Predicting Malignancy Risk of Screen Detected Lung Nodules – Mean Diameter or Volume
M. Tammemagi, A.J. Ritchie, S. Atkar-Khattra, B. Dougherty, C. Sanghera, J.R. Mayo, R. Yuan, D. Manos, A.M. McWilliams, H. Schmidt, M. Gingras, S. Pasian, L. Stewart, S. Tsai, J.M.Seely, P. Burrowes, R. Bhatia, E.A.Haider, C. Boylan, C. Jacobs, B. van Ginneken, M.-S. Tsao, S. Lam and the Pan-Canadian Early Detection of Lung Cancer Study Group
Purpose: In lung cancer screening practice using low-dose computed tomography (LDCT), diameter or volumetric measurement have been used in the management of screen detected lung nodules. The aim of this study is to compare the performance of nodule malignancy risk prediction tools using diameter or volume and between computer-aided detection (CAD) and radiologist measurements. Methods: Multivariable logistic regression models were prepared using data from two multi-center lung cancer screening trials. For model development and validation, baseline LDCT scans from the PanCan Study and a subset of National Lung Screening Trial (NLST) scans with lung nodule ≥3 mm in mean diameter were analysed using the CIRRUS Lung Screening Workstation (Radboud University Medical Center, Nijmegen, the Netherlands).
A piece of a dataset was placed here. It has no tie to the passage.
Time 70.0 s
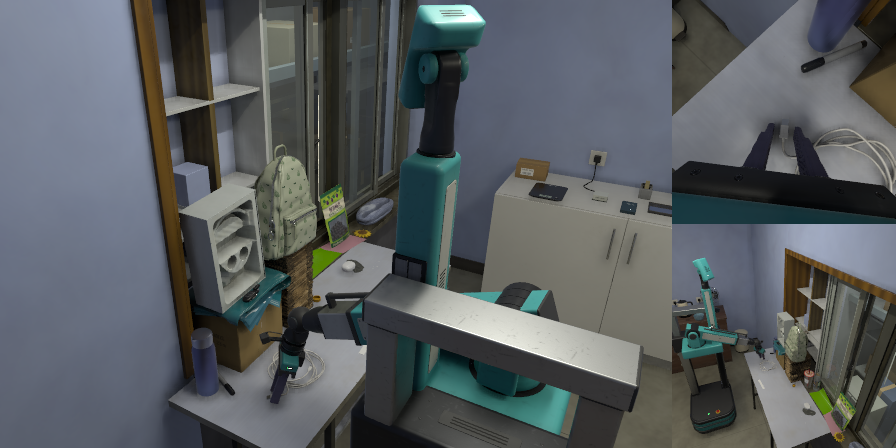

In the NLST sample, nodules with cancer had been matched on size to nodules without cancer. Results: Both CAD-based mean diameter and volume models showed excellent discrimination and calibration, with similar areas under the receiver-operating-characteristic curves of 0.947. The two CAD models had similar predictive performance to the radiologist-based model. In NLST validation data, the CAD Mean Diameter and Volume models also demonstrated excellent discrimination: AUC’s 0.810 and 0.821, respectively. These performance statistics are similar to the PanCan Malignancy Probability Model in these data using radiologist measured maximum diameter. Conclusion: Either CAD-based nodule diameter or volume can be used to assist in predicting nodule malignancy risk.